IACR / latex-submit

Web server to receive uploaded LaTeX and execute it in a docker container.
GNU Affero General Public License v3.0
11 stars 0 forks source link

Database architecture currently uses SQLAlchemy on sqlite #29

Closed kmccurley closed 10 months ago

kmccurley commented 1 year ago

We are now using a database to track a bunch of things:

  1. PaperStatus of a paper. There is a unique key of paperid. This is used to track the paper through the workflow.
  2. CompileRecord stores information about a compilation (including metadata). The primary key is (paperid, version) with paperid as a foreign key to PaperStatus. There will be several CompileRecord for a paper.
  3. Discussion contains copyedit discussion items. These reference the paperid as foreign keys.
  4. logevents. These reference the paperid as a foreign key.
  5. users on the site. There is no reference to papers, so this table is independent.

Each of these tables corresponds to an object in db_model.py, and we use the Object-relational feature of SQLAlchemy to track these in the database. The foreign key relationships should be maintained, but unfortunately sqlite3 has only limited support for foreign keys and it requires special handling in the table creation and connection to maintain the "on delete cascade" constraint. We need to make sure that our definitions of objects guarantee that the foreign key relationships are obeyed correctly. This may require us to switch to mysql, mariadb, or pymysql.

This is complicated by the fact that I used the flask-sqlalchemy package API to define our objects.

kmccurley commented 1 year ago

It occurs to me that I've created a bit of a mess in the way I have persisted data on disk, and I think the solution is to remove SQLAlchemy.

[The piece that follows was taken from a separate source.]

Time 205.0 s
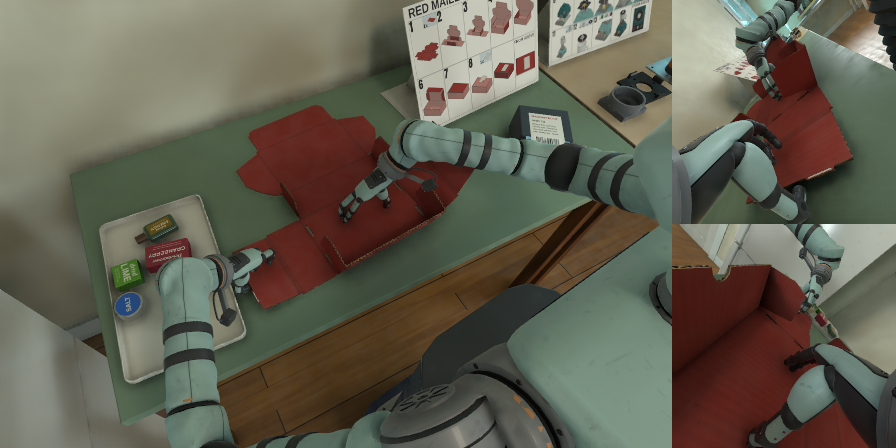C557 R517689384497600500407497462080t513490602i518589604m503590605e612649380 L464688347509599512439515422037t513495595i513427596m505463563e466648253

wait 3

I started out using pydantic to define objects. This gives an easy way to serialize as JSON, and I was writing those to disk. Later I discovered in issue #12 that writing JSON to disk was not a good way to achieve persistence, so I switched to a database in which I stored the serialization of the pydantic Compilation object. This was an easy transition, but it now means we have a dependency on both pydantic and sqlalchemy. As an alternative we could have used the ORM model of SQLAlchemy to define the entire hierarchy of the Compilation object, but that's a gigantic commitment to SQLAlchemy.

My feeling at this time is that SQLAlchemy is a cause of problems.

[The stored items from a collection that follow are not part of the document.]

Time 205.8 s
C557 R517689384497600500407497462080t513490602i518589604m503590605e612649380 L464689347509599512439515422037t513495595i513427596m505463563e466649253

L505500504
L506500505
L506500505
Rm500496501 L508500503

  1. the documentation of SQLAlchemy is a mess. There are tiny fragments of code, but there are five ways to write things and it's never clear which is best.
  2. The "imedance mismatch" of ORM is starting to show its ugly head. There are times when you want to use a join like fetching both PaperStatus and CompileRecord for a version, but you shouldn't have to always fetch the PaperStatus with the CompileRecord. You still have to write SQL, but now you have to write SQL in some object-oriented method that obscures the actual SQL being run.
  3. the change to SQLAlchemy 2.0 is apparently not recognized by flask-sqlalchemy, and they deprecated the original way of writing queries. By contrast, SQL has been stable for decades.

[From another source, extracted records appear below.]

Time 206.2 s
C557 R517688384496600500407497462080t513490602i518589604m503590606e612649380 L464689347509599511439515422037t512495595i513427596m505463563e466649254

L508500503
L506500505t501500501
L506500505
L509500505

One reason to use SQLAlchemy is to use a pool of database connections, but my feeling is that the traffic is so low that we will never experience a problem with creating a new connection for each request (this is how eprint was written).

At this point I lean toward ripping out SQLAlchemy. The original use was for flask-login to have a User class, but that part is easy to code up without SQLAlchemy.

kmccurley commented 1 year ago

After spending a couple of days reading about SQLAlchemy, I came to the conclusion was that I used the flask-sqlalchemy package instead of just SQLAlchemy. One of the consequences is that models are defined in nonstandard syntax (by sqlalchemy standards anyway), and flask-sqlalchemy depends on version 1.4 of SQLAlchemy. The most recent version of SQLAlchemy is 2.0, and this is a fairly major change in the APIs.

The only thing that we used from flask-sqlalchemy was cleanup of sessions after each request, but it turns out that there is an easy alternative in SQLAlchemy itself, namely scoped_session. This is built using connection pools, and the only thing we have to do is make sure to release the session at the end of each request.

For now I think the solution is to remove flask-sqlalchemy as suggested here and upgrade to sqlalchemy 2.0. This preserves our ability to write simple ORM queries. The foreign key cascade problem seems to have a different solution, namely to use ondelete='CASCADE' in ForeignKey definitions, and use cursor.execute('PRAGMA foreign_keys=ON') in the rare case when we are deleting a PaperStatus.

One problem that this solves for us over the approach used in IACR/eprint is that tests can make use of sqlite, even if the production system eventually shifts to postgres or mysql or mariadb.

kmccurley commented 10 months ago

SQLAlchemy has been updated to 2.0. I'm still not convinced that it's worth keeping because it feels easier to just write SQL. There are two ways to use SQLAlchemy, namely as the core layer and the ORM layer. We are mostly using the ORM layer, which allows us to manipulate objects instead of raw Result sets. The two paradigms can be mixed. By keeping SQLAlchemy it makes it easy for us to write tests using sqlite, but use mariadb in production.